Conflated Inverse Modeling for Urban Vegetation Patterns¶
Conference: CVPR 2026
arXiv: 2604.13028
Code: Available
Area: Remote Sensing / Urban Computing
Keywords: Inverse Modeling, Diffusion Model, Urban Vegetation, Land Surface Temperature, NDVI
TL;DR¶
A framework conflating a forward prediction model with a diffusion-based inverse generative model to produce diverse yet physically plausible urban vegetation spatial configurations (NDVI patterns) under specified temperature change targets, achieving 3.4× diversity improvement while reducing temperature control error by 37%.
Background & Motivation¶
State of the field: Urban areas are increasingly affected by heat extremes, and vegetation regulates urban microclimates through shading and evapotranspiration. Forward models (predicting temperature given vegetation) are mature, but the inverse problem (determining vegetation configurations given temperature targets) remains largely unexplored.
Existing limitations: The inverse problem is inherently ill-posed—multiple spatial vegetation arrangements can produce similar aggregated temperature responses. Traditional regression and deterministic neural networks cannot capture this ambiguity and tend to produce averaged solutions. Data scarcity exacerbates the issue: observations of the same urban area under different vegetation scenarios are unavailable.

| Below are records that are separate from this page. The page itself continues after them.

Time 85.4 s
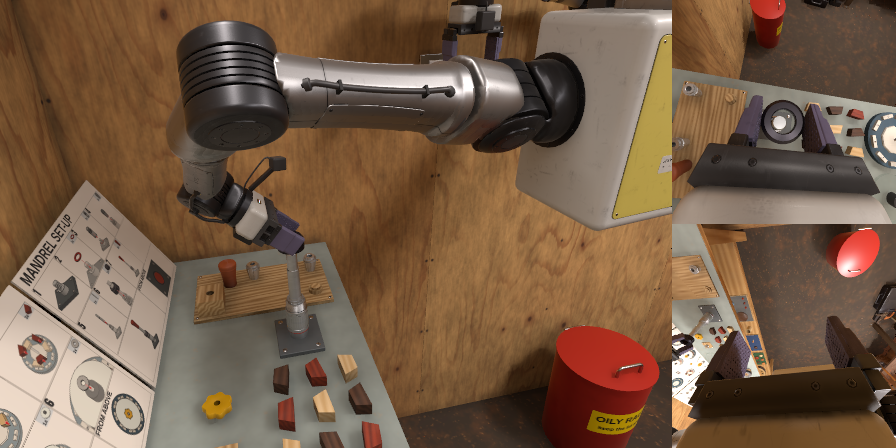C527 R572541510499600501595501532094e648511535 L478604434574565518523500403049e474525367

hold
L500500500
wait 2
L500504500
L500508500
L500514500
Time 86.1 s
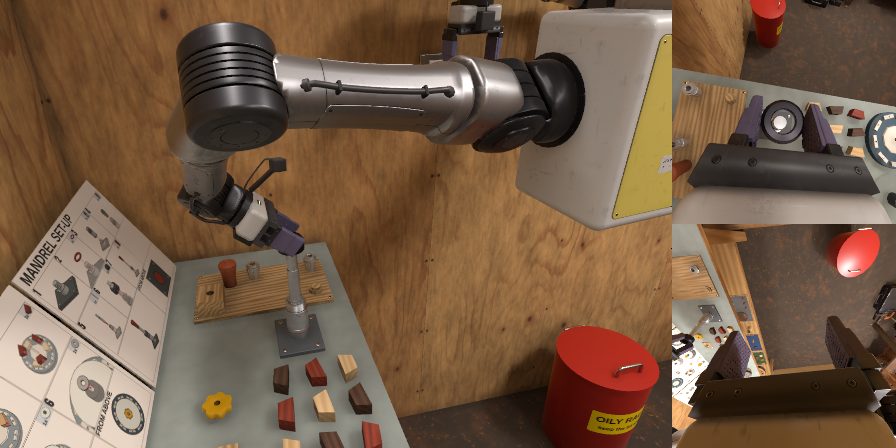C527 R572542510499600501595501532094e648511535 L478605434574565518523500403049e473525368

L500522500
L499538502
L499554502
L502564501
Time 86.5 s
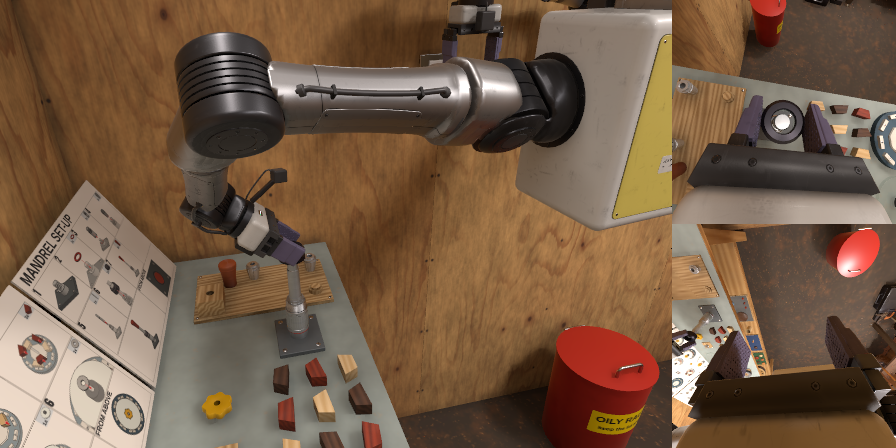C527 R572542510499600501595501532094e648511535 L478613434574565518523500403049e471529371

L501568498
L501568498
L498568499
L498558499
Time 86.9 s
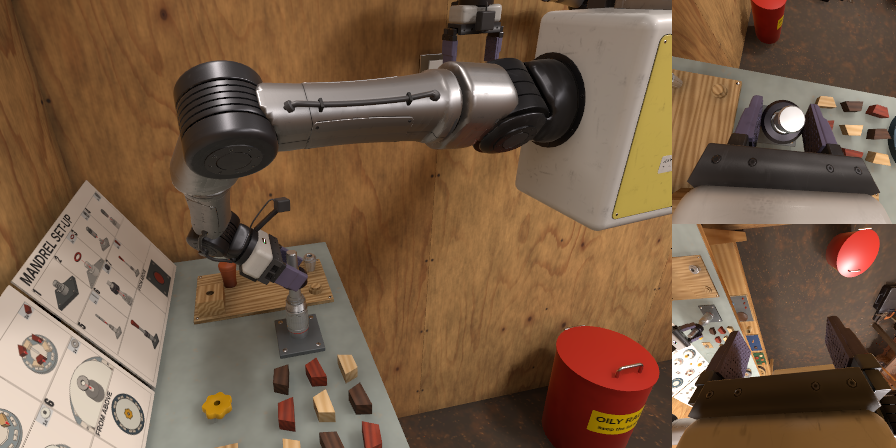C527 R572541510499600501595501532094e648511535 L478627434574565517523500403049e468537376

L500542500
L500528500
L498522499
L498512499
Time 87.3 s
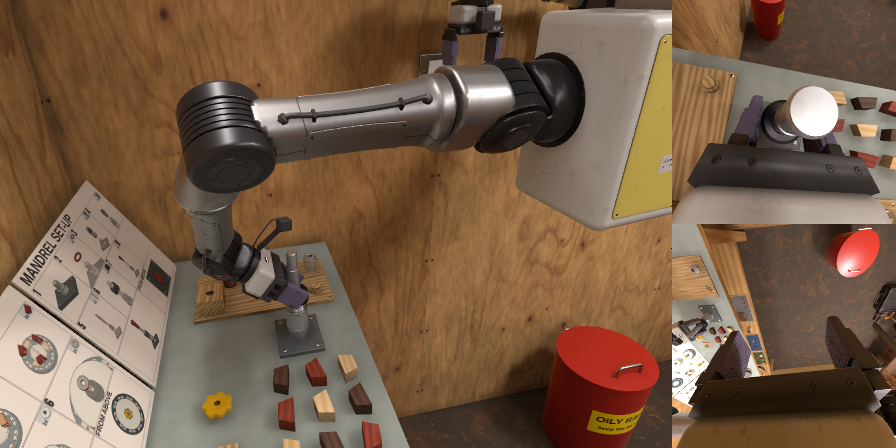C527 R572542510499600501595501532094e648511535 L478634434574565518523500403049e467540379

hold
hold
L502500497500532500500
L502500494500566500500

Core tension: The approach must simultaneously achieve diversity (varied spatial vegetation configurations) and specificity (all satisfying the specified temperature target), yet these combinations may not exist in the training data.
Objective: To learn a conditional generative model that produces diverse NDVI patterns satisfying regional temperature targets under building height constraints.
Approach: Vegetation-driven temperature regulation is modeled as a generative inverse problem, with temperature constraints enforced at the aggregated regional scale to preserve spatial diversity.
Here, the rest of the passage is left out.